J'ai oublié d'écrire echo
en PHP une fois de trop:
<td><?php $foo->bar->baz(); ?></td>
<!-- should have been -->
<td><?php echo $foo->bar->baz(); ?></td>
Cela me prendrait une éternité pour essayer de comprendre pourquoi -> baz () ne retournait rien alors qu'en fait je ne m'en faisais pas l'écho! : -S J'ai donc créé une classe EchoMe
qui pourrait être enroulée autour de n'importe quelle valeur qui devrait être reproduite:
<?php
class EchoMe {
private $str;
private $printed = false;
function __construct($value) {
$this->str = strval($value);
}
function __toString() {
$this->printed = true;
return $this->str;
}
function __destruct() {
if($this->printed !== true)
throw new Exception("String '$this->str' was never printed");
}
}
Et puis pour l'environnement de développement, j'ai utilisé un EchoMe pour envelopper des choses qui devraient être imprimées:
function baz() {
$value = [...calculations...]
if(DEBUG)
return EchoMe($value);
return $value;
}
En utilisant cette technique, le premier exemple manquant le echo
lèverait maintenant une exception ...
Compilez toujours au niveau d'avertissement le plus élevé et traitez les avertissements comme des erreurs (build breakers).

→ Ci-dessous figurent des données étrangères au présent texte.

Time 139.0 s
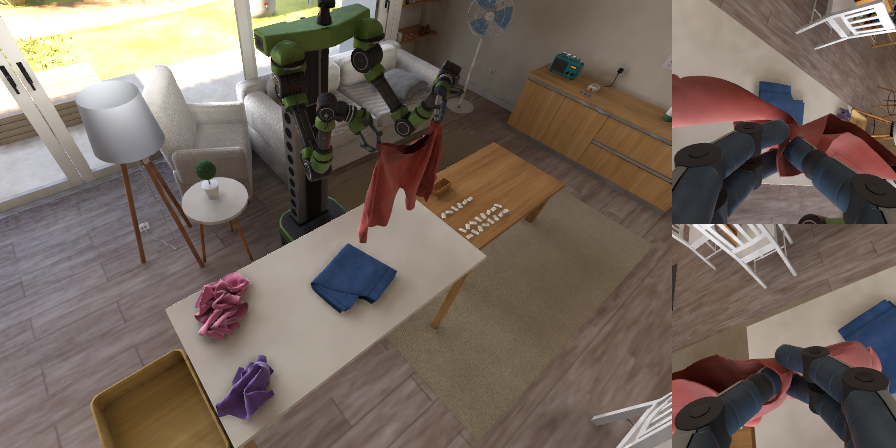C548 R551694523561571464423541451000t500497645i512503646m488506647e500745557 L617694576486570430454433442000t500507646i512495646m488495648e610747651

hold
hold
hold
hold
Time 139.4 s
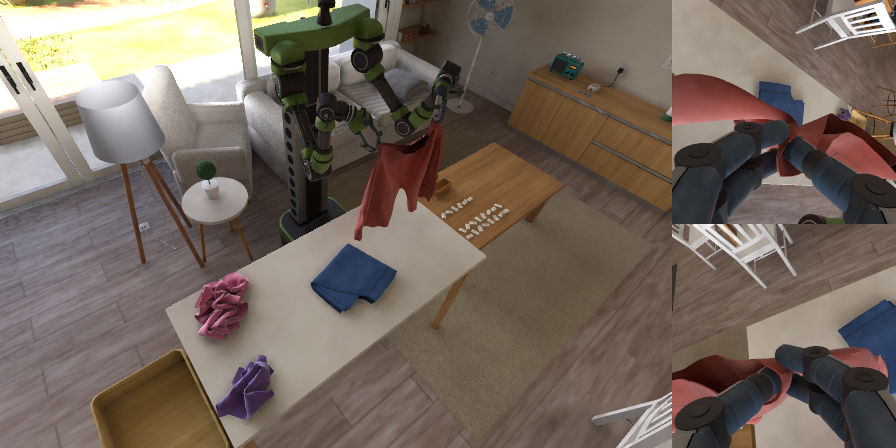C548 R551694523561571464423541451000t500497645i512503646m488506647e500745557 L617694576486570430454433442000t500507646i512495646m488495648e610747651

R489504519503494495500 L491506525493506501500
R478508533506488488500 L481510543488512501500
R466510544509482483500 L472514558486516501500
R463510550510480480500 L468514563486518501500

Même si le code est "correct", corrigez la cause de l'avertissement sans désactiver l'avertissement si possible. Par exemple, votre compilateur C++ peut vous donner un avertissement pour un code légal comme celui-ci:
while (ch = GetNextChar()) { ... }
Il semble que vous ayez tapé =
au lieu de ==
. La plupart des compilateurs qui offrent cet avertissement (utile) se fermeront si vous ajoutez une vérification explicite.

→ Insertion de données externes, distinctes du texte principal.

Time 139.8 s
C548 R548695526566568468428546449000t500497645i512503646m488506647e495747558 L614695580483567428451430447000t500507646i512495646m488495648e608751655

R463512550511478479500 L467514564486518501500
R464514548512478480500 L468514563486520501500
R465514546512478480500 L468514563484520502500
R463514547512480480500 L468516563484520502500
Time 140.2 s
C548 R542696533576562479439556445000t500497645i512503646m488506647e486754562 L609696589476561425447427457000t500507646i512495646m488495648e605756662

while ((ch = GetNextChar()) != 0) { ... }
Être légèrement plus explicite non seulement fait taire l'avertissement, mais aide également le prochain programmeur qui doit comprendre le code.
Si vous DEVEZ désactiver un avertissement, utilisez un #pragma
dans le code, afin que vous puissiez (1) limiter la plage de code pour laquelle l'avertissement est désactivé et (2) utiliser des commentaires pour expliquer pourquoi l'avertissement doit être désactivé. Les avertissements désactivés dans les lignes de commande ou les makefiles sont des catastrophes qui attendent de se produire.
C++
Lorsque je tape new, je dois immédiatement taper delete. Surtout pour les tableaux.
C #
Vérifiez la valeur null avant d'accéder aux propriétés, en particulier lorsque vous utilisez le modèle Mediator. Les objets sont passés (et doivent ensuite être convertis en utilisant as, comme cela a déjà été noté), puis vérifiez par rapport à null. Même si vous pensez que ce ne sera pas nul, vérifiez quand même. J'ai été surpris.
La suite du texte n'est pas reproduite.